President Xi Jinping, Davos Man
posted by Karim Pakravan on January 24, 2017 - 2:43pm
Donald Trump, the 45th president of the United States, has burst in the international scene as a disrupter, upending decades of relationships and conventions, and creating major uncertainties for America’s allies, rivals and rivals alike. Trump’s campaign rhetoric and his post-election tweets, as well as his choice of economic advisors presage major tensions in global trade relations and currency markets. In effect, the new administration is creating a vacuum in global economic leadership, creating an opening for China. The Chinese leadership has lost little time in exploiting this vacuum. The new “Davos Man” is President Xi JinPing, who positioned himself as the defender of globalization and free trade in his speech at the World Economic Forum recent meeting. President Xi, the first Chinese president to attend the WEF meetings in Davos, stated that "Many of the problems troubling the world are not caused by economic globalization…Whether you like it or not, the global economy is the big ocean you cannot escape from….. We must remain committed to free trade and investment. We must promote trade and investment liberalization, No one will emerge as a winner in a trade war."
China’s claim to global economic leadership was further strengthened when President Trump pulled out the United States from the TransPacific Partnership (TPP), threatened heavy import duties on U.S corporations producing goods abroad and stated that he would open negotiations on NAFTA. At the very least, these moves, which go against decades of liberalization, points to a protectionist United States. In the worst case, they are the opening salvo of a trade war with the major U.S trade partners.
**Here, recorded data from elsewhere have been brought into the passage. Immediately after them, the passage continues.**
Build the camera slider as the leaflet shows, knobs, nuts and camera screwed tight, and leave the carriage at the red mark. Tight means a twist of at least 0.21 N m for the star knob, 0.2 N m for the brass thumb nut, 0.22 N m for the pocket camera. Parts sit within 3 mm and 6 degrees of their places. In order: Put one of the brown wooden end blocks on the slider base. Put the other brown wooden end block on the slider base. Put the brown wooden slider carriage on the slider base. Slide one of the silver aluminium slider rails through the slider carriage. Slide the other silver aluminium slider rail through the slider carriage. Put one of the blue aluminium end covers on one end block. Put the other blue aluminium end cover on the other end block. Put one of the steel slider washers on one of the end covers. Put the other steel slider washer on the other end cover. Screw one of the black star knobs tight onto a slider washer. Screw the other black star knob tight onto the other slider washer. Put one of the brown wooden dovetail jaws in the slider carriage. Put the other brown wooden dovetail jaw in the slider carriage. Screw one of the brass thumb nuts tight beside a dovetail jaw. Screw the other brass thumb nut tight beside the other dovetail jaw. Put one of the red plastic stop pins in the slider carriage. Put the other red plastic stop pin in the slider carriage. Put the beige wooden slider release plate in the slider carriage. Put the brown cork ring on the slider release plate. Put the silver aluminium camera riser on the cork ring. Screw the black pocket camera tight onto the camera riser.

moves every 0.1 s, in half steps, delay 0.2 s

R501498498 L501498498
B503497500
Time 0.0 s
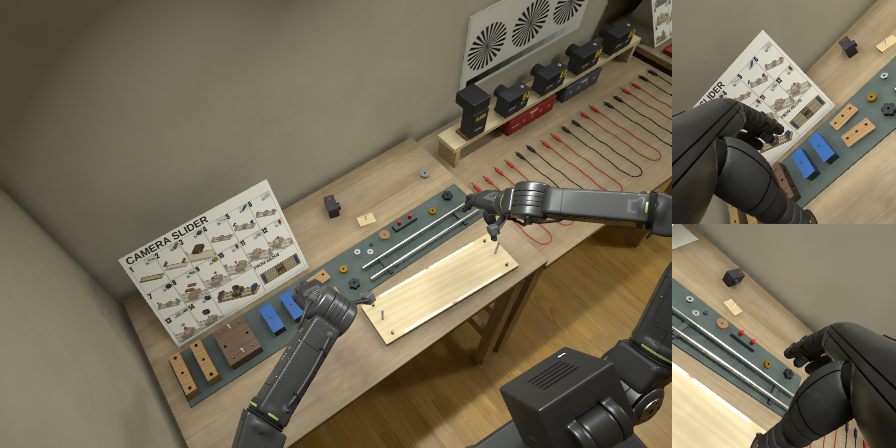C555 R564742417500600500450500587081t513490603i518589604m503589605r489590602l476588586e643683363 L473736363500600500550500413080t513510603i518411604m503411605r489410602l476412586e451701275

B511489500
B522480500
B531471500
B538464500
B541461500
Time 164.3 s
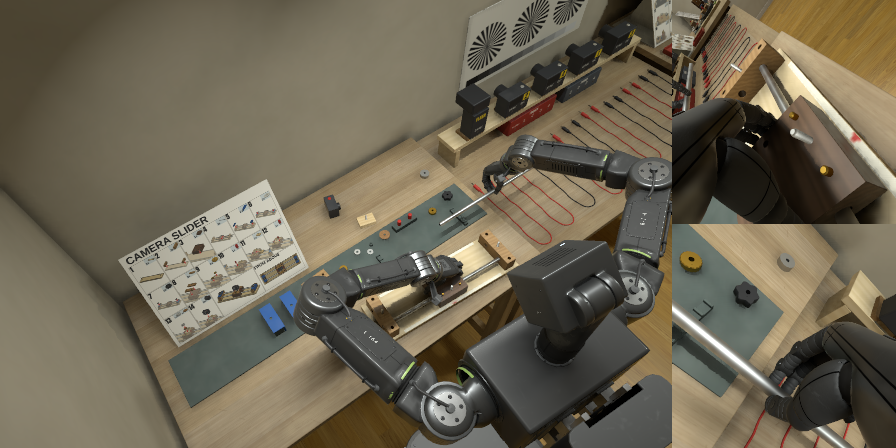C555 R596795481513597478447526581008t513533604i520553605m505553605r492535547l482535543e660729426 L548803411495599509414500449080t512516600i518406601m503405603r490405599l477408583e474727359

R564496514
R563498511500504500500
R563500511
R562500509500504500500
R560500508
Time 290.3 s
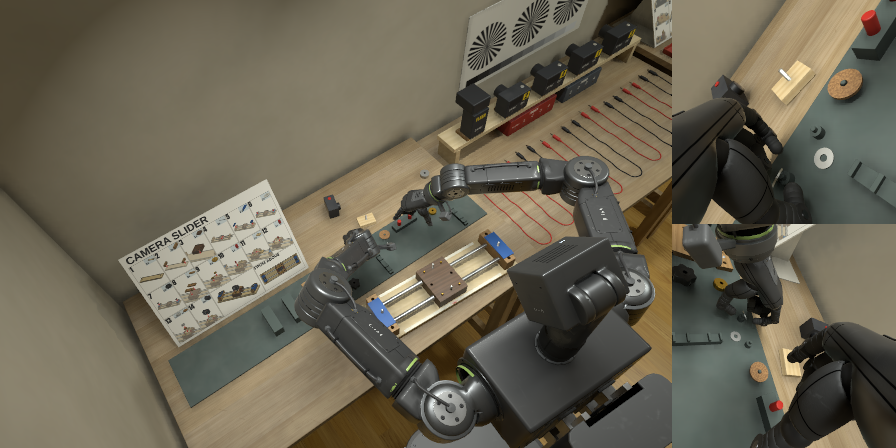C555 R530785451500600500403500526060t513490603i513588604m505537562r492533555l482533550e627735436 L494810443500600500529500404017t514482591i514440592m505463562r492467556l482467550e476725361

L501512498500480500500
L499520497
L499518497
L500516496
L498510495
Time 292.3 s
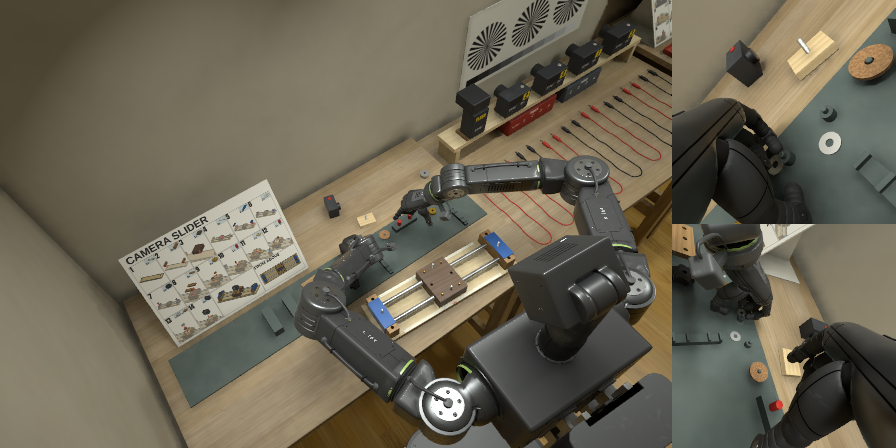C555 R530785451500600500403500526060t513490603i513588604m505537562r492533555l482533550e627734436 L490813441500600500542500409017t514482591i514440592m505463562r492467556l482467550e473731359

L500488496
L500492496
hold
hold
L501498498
What has China done and what will China do to claim this mantle of global leadership? The Chinese leadership has already hinted at reinvigorating a TPP, which would exclude the United States. However, the most powerful instrument that China currently has is its financial clout, clout that is being exercised through a series of bilateral and multilateral venues: the Asian Infrastructure Investment Bank (AIIB), the Silk Road Economic Belt, the Twenty First Century Maritime Silk Road and the Shanghai Cooperation Organization. I will focus on a few of these initiatives.
The centerpiece of the Chinese soft power projection is the newest multilateral financial institution (MFI) on the block, the Asian Infrastructure Investment Bank (AIIB). The AIIB represents a bold move by China to assert its economic and financial power in a global financial system dominated by the G-7. In addition to the AIIB, China launched a second MLFI in 2014, the New Development Bank (July 2014) with a capital of $50 billion, with the BRICs and South Africa as founding member. The AIIB (October 2014) was launched with $100 billion in capital and 57 member countries—the United States did not join. In comparison, the World Bank and the Asian Development Bank (ADB) have capital of respectively $223 billion and $160 billion. The AIIB became operational in 2015 celebrated its first birthday on January 16, 2016, having invested in 9 projects across Asia and Europe. So far, the AIIB seems well-managed, with its President Jin Liqun adopting best practices and lending standards similar to those of established MFIs such as the World Bank and the ADB. Lending by the AIIB is an essential element of the Chinese Silk Road projects, which aim at linking China, the Middle East and Europe through a massive road, rail and maritime transportation links.
The Trump administration see global economic relations as a zero-sum game and claims that his policies will put the United States on the winning side. In contrast, China is taking the lead on maintaining the existing global order of free trade and economic cooperation. Whether the Chinese stance is strategic or tactical remains to be seen, but the result will be the same, the isolation of the United States.